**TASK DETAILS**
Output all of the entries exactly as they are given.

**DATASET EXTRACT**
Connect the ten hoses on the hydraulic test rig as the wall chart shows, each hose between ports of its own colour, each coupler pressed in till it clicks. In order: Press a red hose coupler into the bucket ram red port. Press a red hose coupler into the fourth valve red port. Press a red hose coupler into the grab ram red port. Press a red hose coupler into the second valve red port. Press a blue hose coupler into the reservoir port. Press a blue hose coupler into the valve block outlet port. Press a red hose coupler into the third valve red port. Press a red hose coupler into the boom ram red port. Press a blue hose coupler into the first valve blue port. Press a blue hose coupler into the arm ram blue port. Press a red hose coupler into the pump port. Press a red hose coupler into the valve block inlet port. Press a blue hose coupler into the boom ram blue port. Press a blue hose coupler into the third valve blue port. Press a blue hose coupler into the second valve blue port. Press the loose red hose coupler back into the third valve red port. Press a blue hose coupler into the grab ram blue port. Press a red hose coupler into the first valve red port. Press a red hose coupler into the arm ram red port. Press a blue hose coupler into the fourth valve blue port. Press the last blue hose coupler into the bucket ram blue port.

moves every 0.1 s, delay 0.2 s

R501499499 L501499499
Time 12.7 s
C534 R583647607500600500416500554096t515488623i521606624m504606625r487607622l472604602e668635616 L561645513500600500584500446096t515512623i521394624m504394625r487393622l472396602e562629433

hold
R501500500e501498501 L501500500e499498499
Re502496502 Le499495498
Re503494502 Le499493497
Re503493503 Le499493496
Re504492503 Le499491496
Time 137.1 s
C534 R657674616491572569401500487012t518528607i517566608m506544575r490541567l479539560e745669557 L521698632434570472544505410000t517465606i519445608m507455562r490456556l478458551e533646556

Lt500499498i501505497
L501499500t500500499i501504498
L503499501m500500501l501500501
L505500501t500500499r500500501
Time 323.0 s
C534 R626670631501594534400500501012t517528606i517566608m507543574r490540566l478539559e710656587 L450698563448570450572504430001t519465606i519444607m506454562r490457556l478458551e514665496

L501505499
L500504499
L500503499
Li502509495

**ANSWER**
Connect the ten hoses on the hydraulic test rig as the wall chart shows, each hose between ports of its own colour, each coupler pressed in till it clicks. In order: Press a red hose coupler into the bucket ram red port. Press a red hose coupler into the fourth valve red port. Press a red hose coupler into the grab ram red port. Press a red hose coupler into the second valve red port. Press a blue hose coupler into the reservoir port. Press a blue hose coupler into the valve block outlet port. Press a red hose coupler into the third valve red port. Press a red hose coupler into the boom ram red port. Press a blue hose coupler into the first valve blue port. Press a blue hose coupler into the arm ram blue port. Press a red hose coupler into the pump port. Press a red hose coupler into the valve block inlet port. Press a blue hose coupler into the boom ram blue port. Press a blue hose coupler into the third valve blue port. Press a blue hose coupler into the second valve blue port. Press the loose red hose coupler back into the third valve red port. Press a blue hose coupler into the grab ram blue port. Press a red hose coupler into the first valve red port. Press a red hose coupler into the arm ram red port. Press a blue hose coupler into the fourth valve blue port. Press the last blue hose coupler into the bucket ram blue port.

moves every 0.1 s, delay 0.2 s

R501499499 L501499499
Time 12.7 s
C534 R583647607500600500416500554096t515488623i521606624m504606625r487607622l472604602e668635616 L561645513500600500584500446096t515512623i521394624m504394625r487393622l472396602e562629433

hold
R501500500e501498501 L501500500e499498499
Re502496502 Le499495498
Re503494502 Le499493497
Re503493503 Le499493496
Re504492503 Le499491496
Time 137.1 s
C534 R657674616491572569401500487012t518528607i517566608m506544575r490541567l479539560e745669557 L521698632434570472544505410000t517465606i519445608m507455562r490456556l478458551e533646556

Lt500499498i501505497
L501499500t500500499i501504498
L503499501m500500501l501500501
L505500501t500500499r500500501
Time 323.0 s
C534 R626670631501594534400500501012t517528606i517566608m507543574r490540566l478539559e710656587 L450698563448570450572504430001t519465606i519444607m506454562r490457556l478458551e514665496

L501505499
L500504499
L500503499
Li502509495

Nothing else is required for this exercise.